Le soir arrive doucement. La maison est calme. La lumière devient dorée.
Maman s'assoit sur le canapé avec Léo. Papa les rejoint.
« J'ai trouvé des mots partout », dit Maman. « Dans ma tasse, dans le frigo, près de ma brosse à dents… même dans le doudou ! »
Léo rigole. « Le doudou savait. »
Maman embrasse le front de Léo. « Merci, mon cœur.
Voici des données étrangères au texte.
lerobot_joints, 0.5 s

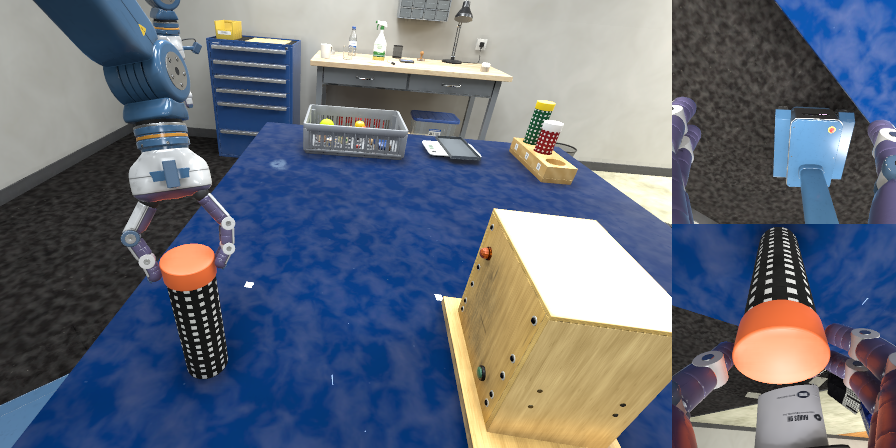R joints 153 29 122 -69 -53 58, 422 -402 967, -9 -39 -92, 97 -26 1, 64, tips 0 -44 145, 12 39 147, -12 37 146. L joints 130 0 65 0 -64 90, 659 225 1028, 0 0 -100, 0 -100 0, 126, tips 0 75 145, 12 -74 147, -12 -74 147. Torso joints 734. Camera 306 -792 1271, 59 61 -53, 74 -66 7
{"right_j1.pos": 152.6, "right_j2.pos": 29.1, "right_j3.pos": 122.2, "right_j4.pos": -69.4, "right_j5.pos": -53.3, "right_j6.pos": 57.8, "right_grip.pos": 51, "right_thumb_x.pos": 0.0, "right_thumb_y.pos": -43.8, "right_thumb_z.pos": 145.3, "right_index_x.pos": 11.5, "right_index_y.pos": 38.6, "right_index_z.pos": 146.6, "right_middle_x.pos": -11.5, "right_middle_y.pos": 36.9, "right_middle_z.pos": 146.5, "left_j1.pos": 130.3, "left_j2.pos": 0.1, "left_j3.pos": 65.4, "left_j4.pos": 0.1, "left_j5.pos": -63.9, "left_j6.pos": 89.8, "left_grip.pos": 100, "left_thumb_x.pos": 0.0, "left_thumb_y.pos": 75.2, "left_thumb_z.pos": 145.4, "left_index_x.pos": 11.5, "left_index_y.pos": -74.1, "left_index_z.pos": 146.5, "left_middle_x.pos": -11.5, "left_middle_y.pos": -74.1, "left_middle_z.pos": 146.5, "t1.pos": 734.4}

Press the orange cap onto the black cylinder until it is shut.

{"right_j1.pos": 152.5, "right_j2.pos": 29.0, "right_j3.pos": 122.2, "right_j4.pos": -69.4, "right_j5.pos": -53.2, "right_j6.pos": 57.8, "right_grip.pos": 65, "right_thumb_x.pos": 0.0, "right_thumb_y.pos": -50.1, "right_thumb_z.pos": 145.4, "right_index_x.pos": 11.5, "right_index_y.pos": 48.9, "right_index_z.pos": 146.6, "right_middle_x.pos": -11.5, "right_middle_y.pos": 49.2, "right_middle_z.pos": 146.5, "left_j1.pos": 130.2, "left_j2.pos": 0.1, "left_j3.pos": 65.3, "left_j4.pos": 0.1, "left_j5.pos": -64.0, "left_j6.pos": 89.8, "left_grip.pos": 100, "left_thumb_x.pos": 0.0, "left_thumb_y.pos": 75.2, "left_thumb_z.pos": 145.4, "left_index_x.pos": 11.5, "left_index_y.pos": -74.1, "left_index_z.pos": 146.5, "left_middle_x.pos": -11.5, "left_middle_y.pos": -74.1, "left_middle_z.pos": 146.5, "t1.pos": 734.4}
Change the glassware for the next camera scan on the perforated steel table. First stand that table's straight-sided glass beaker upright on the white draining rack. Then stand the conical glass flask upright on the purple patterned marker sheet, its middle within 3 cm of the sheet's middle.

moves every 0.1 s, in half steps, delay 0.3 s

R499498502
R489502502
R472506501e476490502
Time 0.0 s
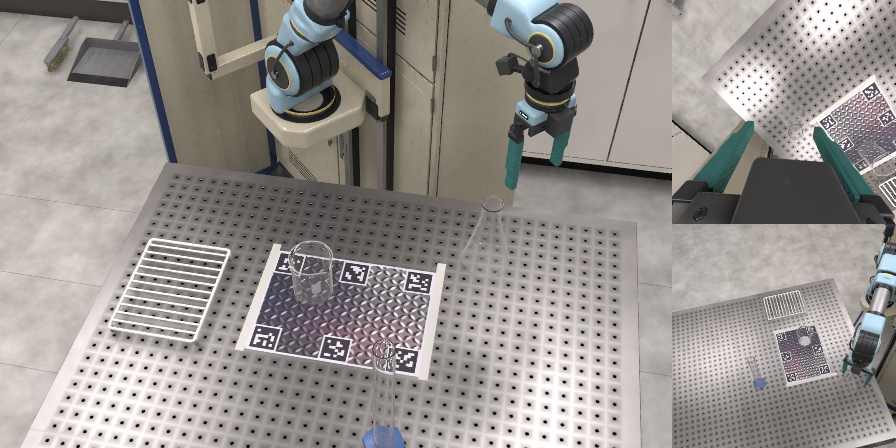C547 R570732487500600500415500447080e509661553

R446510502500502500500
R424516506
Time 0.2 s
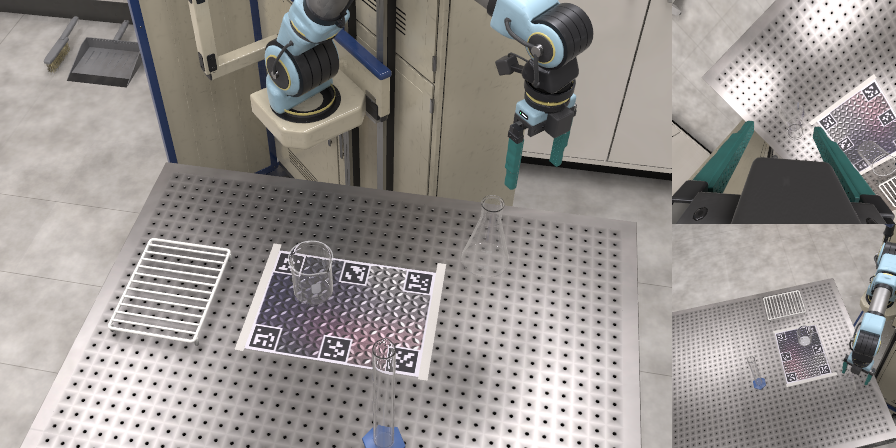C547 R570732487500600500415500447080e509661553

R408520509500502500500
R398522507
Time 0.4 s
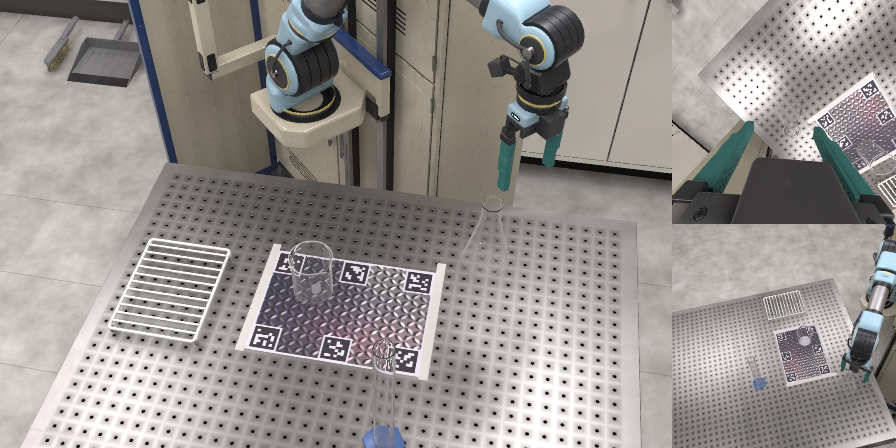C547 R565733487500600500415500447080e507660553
Ça rend ma journée… brillante. »
Papa dit : « Et il reste peut-être un dernier mot. »
Maman penche la tête. « Un dernier ? Où ça ? »
Léo pointe son nez. « Moi, je ne sais pas. Je suis juste… un éléphant en chaussettes. »
Alors Maman va dans la chambre. Elle soulève son oreiller. Elle trouve le papier. Elle s'assoit sur le lit et lit doucement.
Ses yeux brillent un peu, comme quand une étoile vient dire bonsoir.
Elle revient vers Léo et Papa. Elle serre Léo dans ses bras, fort mais doux.
« Tu sais, Léo… tes mots, c'est comme des petits bisous qui restent. »
Léo chuchote : « Je t'aime, Maman. Beaucoup. Très beaucoup. »
Papa dit : « Et si on faisait un petit applaudissement ? Pour la maman… et pour l'artiste des mots cachés. »
Alors, tous les trois, ils applaudissent. Pas trop fort. Juste un petit applaudissement joyeux : clap clap clap.
Léo applaudit en riant, ses mains toutes petites qui font un grand bruit.
Maman applaudit aussi, et elle dit : « Je vous aime. »
Après, ils se font un câlin en sandwich. Léo au milieu.
Et la journée de la fête des mamans se termine comme un oreiller : douce, chaude, et pleine de “je t'aime”.